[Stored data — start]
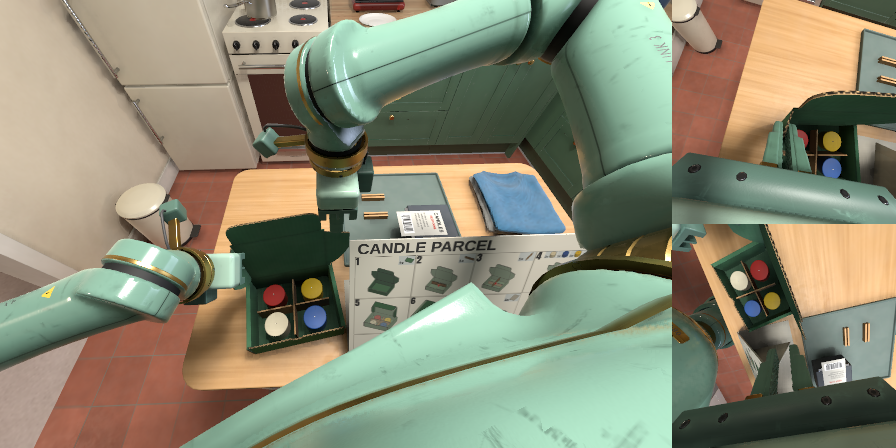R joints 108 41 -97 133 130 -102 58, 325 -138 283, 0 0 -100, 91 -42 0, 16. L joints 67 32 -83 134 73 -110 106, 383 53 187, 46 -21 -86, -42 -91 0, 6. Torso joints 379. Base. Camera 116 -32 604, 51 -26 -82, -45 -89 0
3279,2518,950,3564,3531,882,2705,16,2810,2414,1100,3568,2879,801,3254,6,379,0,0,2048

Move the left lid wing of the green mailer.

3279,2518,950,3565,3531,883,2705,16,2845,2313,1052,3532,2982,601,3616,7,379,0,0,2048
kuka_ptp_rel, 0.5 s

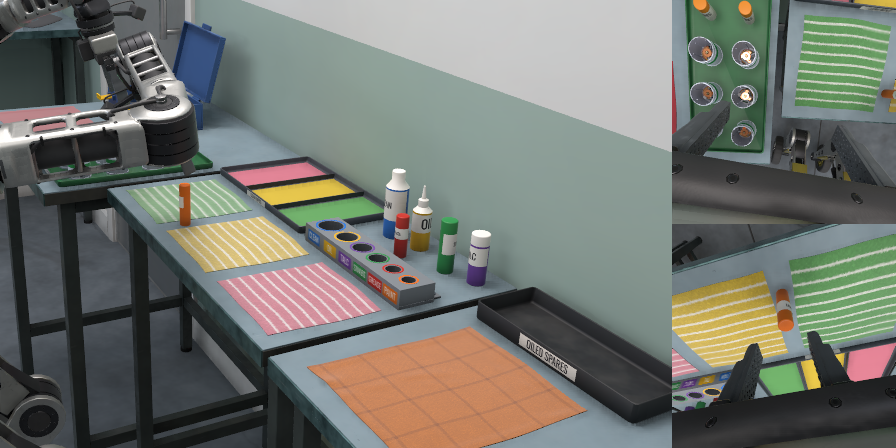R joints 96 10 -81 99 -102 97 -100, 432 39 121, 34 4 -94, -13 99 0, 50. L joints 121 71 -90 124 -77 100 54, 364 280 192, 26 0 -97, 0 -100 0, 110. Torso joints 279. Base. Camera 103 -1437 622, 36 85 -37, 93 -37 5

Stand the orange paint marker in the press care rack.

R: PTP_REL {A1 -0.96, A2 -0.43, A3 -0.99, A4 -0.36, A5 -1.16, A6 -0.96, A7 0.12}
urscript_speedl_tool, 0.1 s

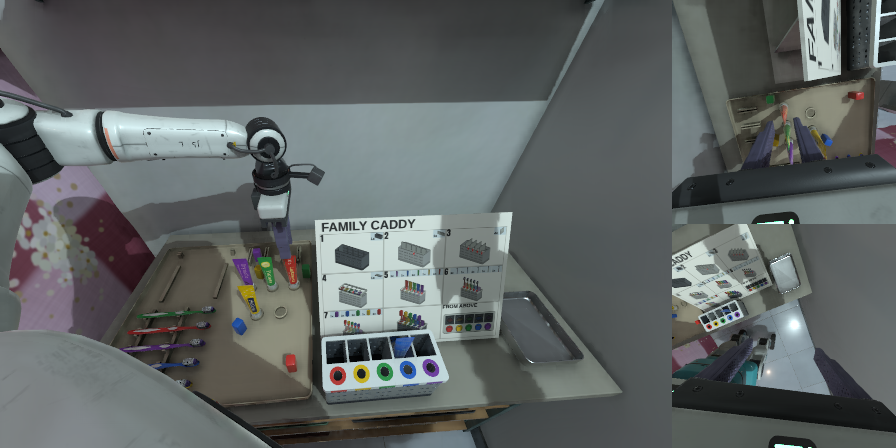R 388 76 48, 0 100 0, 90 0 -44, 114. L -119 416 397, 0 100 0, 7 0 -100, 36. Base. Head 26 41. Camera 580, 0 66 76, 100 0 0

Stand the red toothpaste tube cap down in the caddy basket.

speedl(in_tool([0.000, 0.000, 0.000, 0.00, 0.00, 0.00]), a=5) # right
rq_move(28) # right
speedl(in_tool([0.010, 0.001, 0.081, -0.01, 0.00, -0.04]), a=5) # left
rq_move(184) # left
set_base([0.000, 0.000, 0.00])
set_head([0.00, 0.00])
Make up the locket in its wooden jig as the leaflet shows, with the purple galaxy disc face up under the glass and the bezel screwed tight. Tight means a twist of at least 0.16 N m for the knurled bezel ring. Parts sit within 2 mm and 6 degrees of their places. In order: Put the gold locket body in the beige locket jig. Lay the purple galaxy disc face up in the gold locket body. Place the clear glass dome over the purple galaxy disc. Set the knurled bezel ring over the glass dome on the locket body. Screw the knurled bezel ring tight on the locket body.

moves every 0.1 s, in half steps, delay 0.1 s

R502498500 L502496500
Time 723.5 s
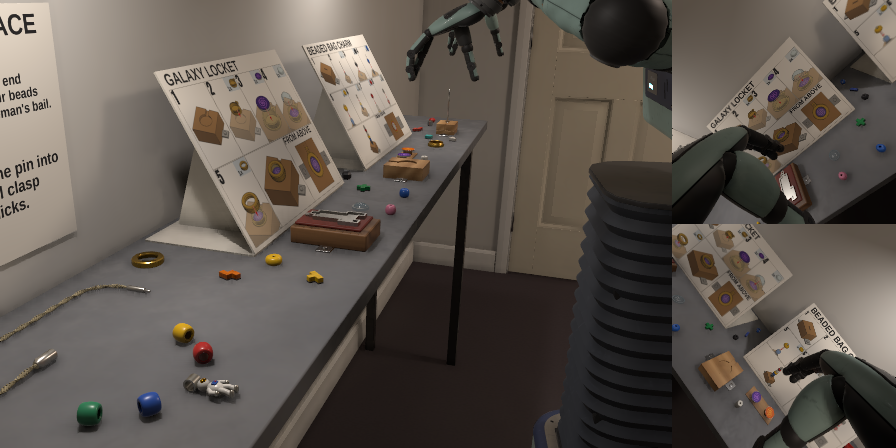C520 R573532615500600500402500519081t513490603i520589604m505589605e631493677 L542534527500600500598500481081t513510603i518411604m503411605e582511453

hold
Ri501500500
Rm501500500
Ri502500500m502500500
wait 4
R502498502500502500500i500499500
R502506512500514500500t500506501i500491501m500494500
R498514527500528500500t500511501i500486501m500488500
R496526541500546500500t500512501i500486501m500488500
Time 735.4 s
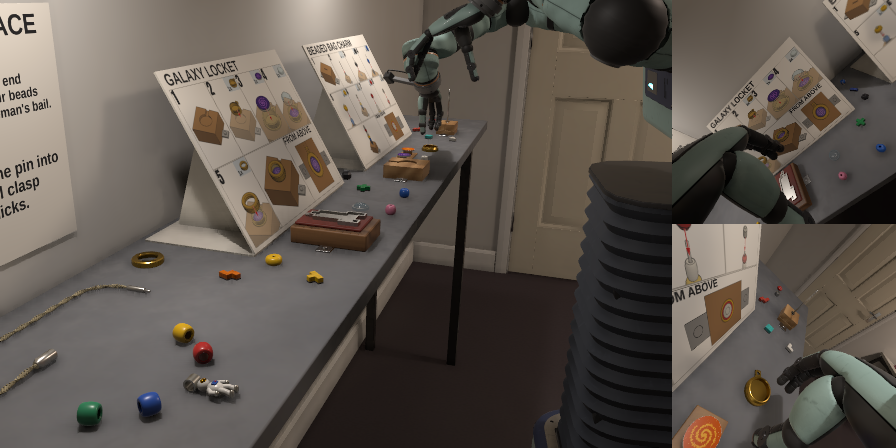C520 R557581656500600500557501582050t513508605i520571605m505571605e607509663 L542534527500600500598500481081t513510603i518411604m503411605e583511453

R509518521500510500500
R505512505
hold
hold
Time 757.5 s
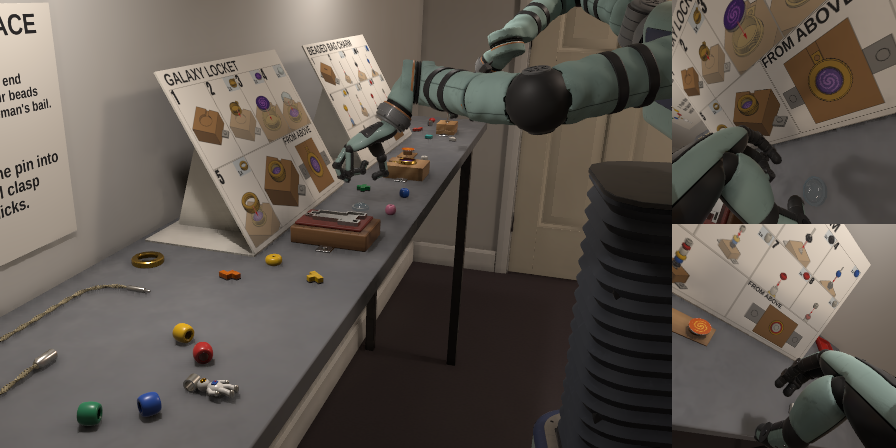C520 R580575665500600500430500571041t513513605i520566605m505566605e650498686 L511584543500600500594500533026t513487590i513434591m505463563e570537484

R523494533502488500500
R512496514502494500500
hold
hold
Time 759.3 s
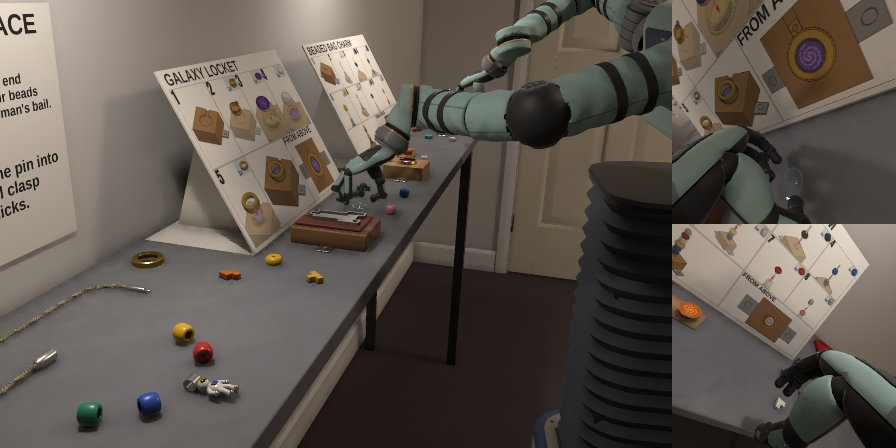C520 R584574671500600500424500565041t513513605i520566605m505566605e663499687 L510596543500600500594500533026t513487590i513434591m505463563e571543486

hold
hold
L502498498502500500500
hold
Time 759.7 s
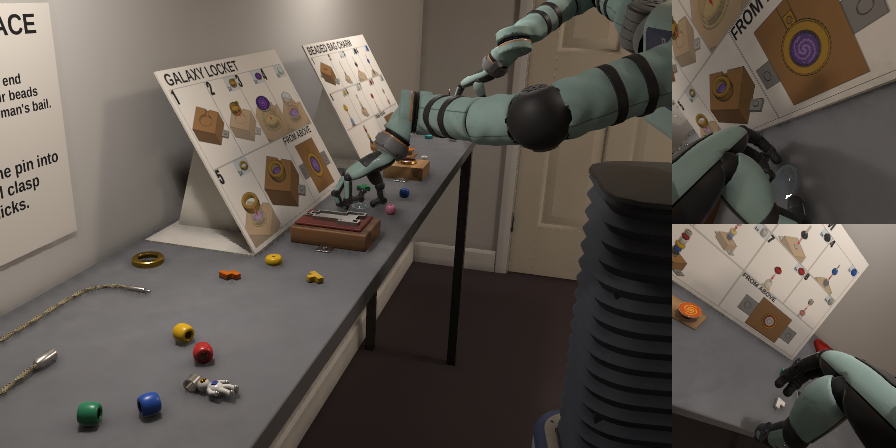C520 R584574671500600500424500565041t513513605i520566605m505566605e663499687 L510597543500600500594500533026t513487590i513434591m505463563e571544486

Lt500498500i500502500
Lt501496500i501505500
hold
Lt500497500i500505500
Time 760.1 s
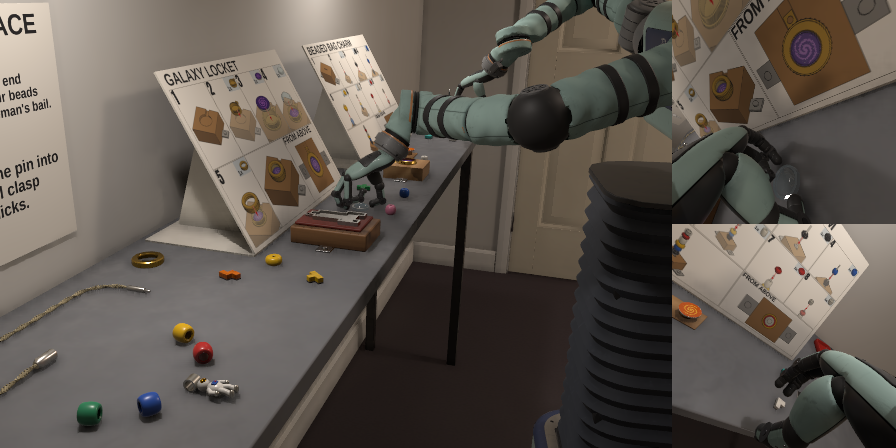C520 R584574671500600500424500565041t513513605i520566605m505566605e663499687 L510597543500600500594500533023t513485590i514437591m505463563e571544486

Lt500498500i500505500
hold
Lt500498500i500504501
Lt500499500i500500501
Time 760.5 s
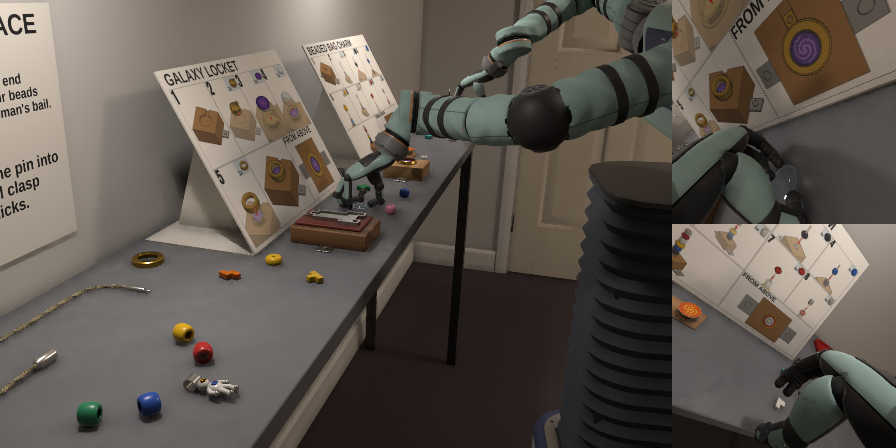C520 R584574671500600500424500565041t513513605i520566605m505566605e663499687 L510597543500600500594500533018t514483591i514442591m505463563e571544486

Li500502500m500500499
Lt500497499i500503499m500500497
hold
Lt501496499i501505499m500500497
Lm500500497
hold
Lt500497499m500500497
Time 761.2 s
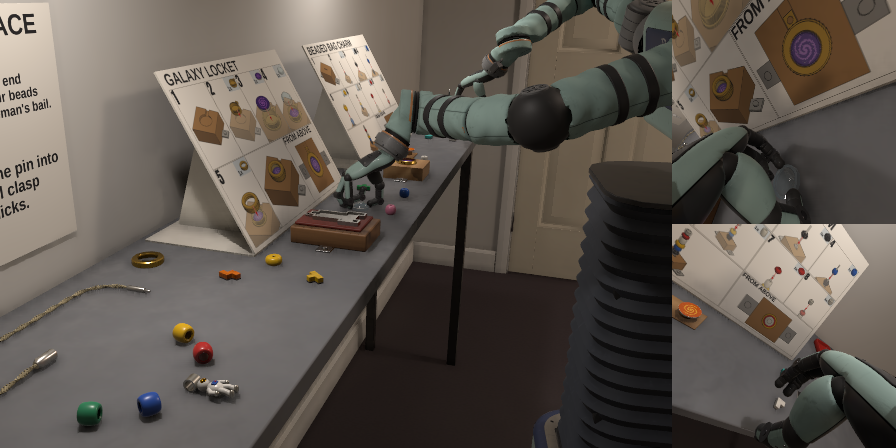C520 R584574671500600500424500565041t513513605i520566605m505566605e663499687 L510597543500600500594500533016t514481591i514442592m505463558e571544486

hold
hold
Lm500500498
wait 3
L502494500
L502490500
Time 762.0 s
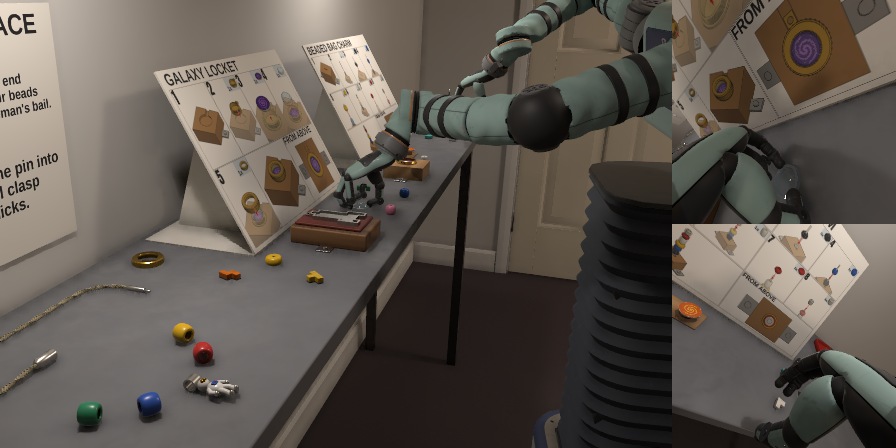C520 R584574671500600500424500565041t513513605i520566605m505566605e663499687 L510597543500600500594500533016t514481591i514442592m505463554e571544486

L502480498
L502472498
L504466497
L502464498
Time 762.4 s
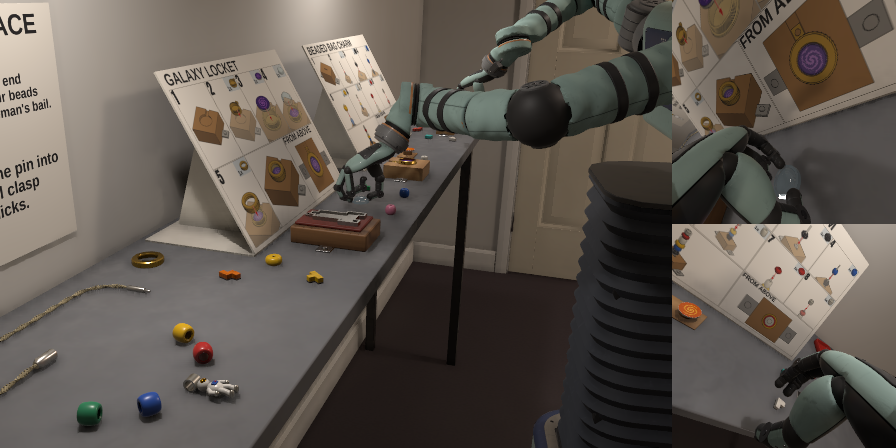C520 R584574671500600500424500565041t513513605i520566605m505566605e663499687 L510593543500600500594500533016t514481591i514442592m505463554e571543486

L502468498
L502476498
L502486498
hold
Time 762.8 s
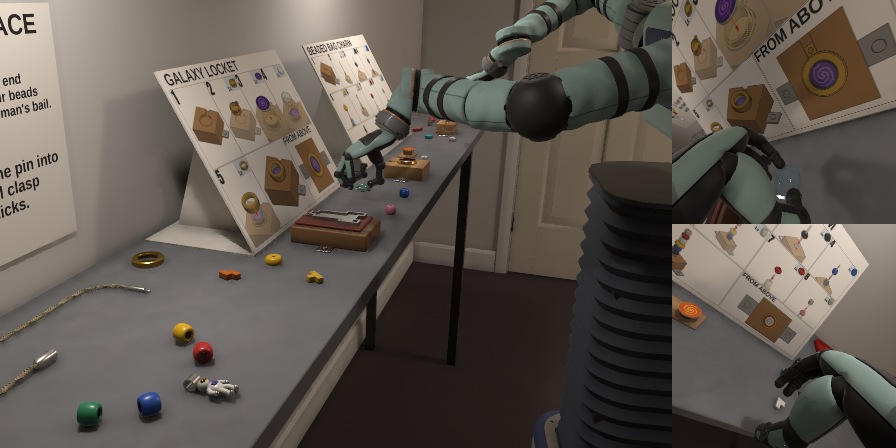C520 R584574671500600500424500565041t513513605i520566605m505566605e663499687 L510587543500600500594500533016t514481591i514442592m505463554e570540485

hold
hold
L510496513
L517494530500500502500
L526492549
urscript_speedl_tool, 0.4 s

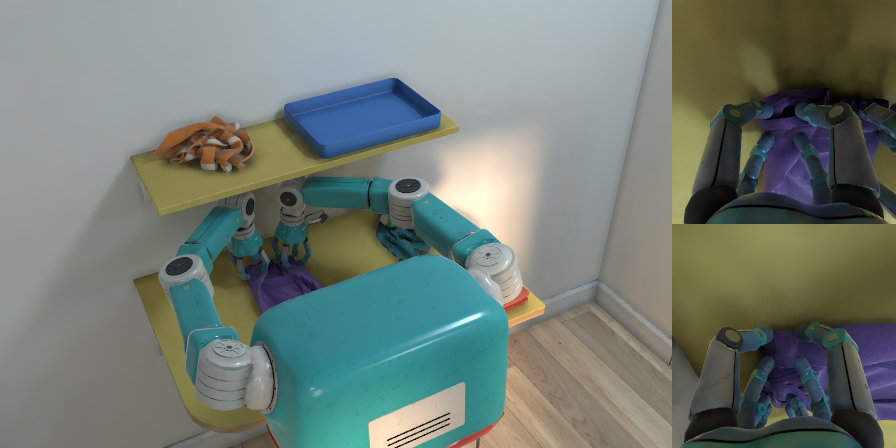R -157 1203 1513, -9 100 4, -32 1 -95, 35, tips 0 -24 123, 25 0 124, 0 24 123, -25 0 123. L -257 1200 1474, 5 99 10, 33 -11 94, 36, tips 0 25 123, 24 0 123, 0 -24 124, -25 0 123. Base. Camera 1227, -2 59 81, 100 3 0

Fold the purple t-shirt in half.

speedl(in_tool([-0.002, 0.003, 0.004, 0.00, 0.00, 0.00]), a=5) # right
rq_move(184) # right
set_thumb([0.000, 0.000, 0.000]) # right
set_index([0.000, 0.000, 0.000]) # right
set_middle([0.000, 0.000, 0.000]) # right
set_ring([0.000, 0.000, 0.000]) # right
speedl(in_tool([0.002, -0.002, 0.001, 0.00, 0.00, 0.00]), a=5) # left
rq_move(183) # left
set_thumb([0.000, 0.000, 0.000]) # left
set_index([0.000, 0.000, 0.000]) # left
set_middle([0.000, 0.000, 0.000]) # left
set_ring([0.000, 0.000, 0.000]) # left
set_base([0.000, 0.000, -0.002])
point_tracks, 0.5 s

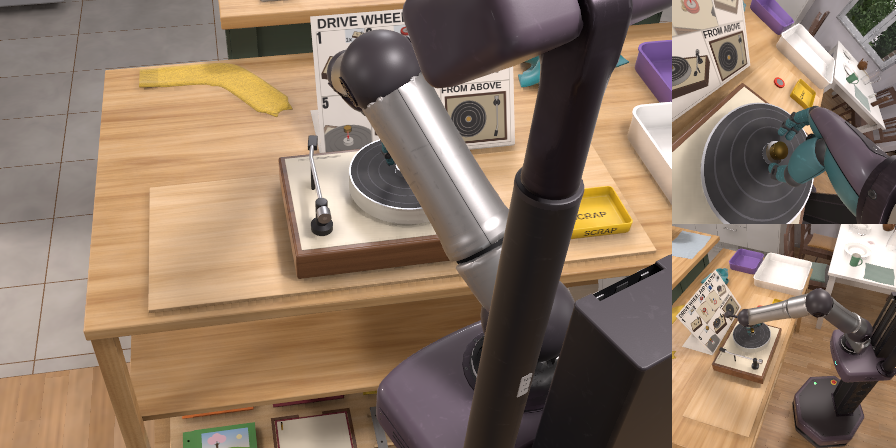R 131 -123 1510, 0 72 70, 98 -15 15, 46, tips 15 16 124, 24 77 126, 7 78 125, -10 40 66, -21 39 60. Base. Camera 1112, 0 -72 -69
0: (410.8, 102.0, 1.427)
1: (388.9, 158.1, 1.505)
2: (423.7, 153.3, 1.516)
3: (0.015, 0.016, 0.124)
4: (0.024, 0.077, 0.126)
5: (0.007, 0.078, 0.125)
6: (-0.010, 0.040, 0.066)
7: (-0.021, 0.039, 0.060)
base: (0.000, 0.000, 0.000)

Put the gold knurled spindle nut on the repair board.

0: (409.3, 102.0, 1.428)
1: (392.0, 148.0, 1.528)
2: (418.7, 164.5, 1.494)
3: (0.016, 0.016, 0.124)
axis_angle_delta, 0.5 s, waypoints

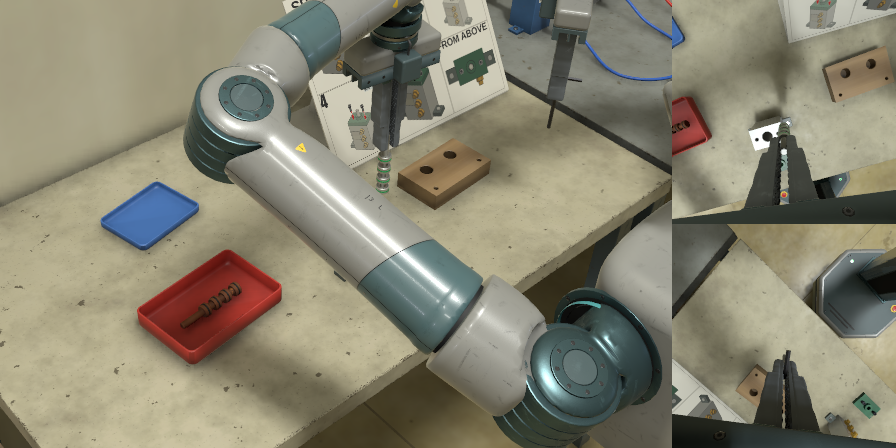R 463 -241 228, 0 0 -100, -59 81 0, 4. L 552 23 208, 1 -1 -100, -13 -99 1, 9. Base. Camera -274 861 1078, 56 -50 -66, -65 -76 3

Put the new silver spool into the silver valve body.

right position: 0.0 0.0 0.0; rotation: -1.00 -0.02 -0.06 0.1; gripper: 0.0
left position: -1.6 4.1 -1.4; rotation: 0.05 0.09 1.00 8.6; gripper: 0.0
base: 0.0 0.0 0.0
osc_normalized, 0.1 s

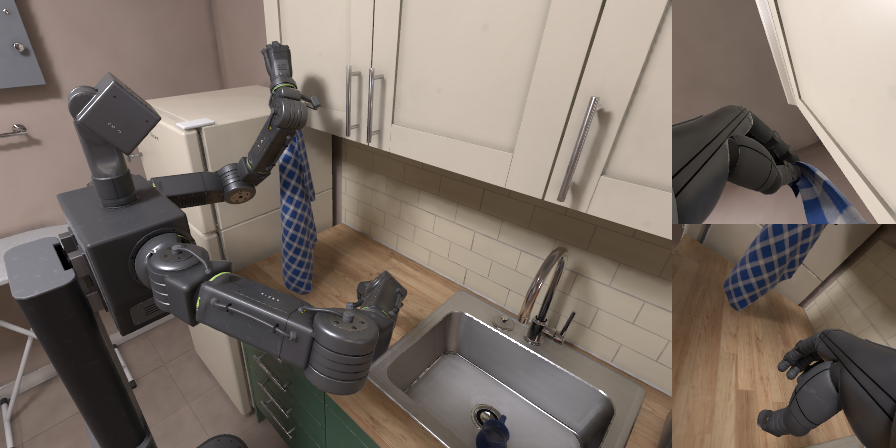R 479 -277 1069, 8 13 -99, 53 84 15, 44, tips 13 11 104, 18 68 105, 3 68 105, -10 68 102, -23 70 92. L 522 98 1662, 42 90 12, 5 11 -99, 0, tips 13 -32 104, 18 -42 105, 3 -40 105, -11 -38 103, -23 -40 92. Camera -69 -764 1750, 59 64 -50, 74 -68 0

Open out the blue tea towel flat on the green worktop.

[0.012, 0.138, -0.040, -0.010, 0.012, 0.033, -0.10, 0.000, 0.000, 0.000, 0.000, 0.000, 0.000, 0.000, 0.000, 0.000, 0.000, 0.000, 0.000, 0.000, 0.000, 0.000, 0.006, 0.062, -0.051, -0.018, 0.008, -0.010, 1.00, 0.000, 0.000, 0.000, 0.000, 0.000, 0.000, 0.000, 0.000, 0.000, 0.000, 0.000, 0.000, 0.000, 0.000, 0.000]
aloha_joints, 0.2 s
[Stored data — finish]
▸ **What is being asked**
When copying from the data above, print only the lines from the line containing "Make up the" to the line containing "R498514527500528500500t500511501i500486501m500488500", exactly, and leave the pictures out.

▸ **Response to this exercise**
Make up the locket in its wooden jig as the leaflet shows, with the purple galaxy disc face up under the glass and the bezel screwed tight. Tight means a twist of at least 0.16 N m for the knurled bezel ring. Parts sit within 2 mm and 6 degrees of their places. In order: Put the gold locket body in the beige locket jig. Lay the purple galaxy disc face up in the gold locket body. Place the clear glass dome over the purple galaxy disc. Set the knurled bezel ring over the glass dome on the locket body. Screw the knurled bezel ring tight on the locket body.

moves every 0.1 s, in half steps, delay 0.1 s

R502498500 L502496500
Time 723.5 s
C520 R573532615500600500402500519081t513490603i520589604m505589605e631493677 L542534527500600500598500481081t513510603i518411604m503411605e582511453

hold
Ri501500500
Rm501500500
Ri502500500m502500500
wait 4
R502498502500502500500i500499500
R502506512500514500500t500506501i500491501m500494500
R498514527500528500500t500511501i500486501m500488500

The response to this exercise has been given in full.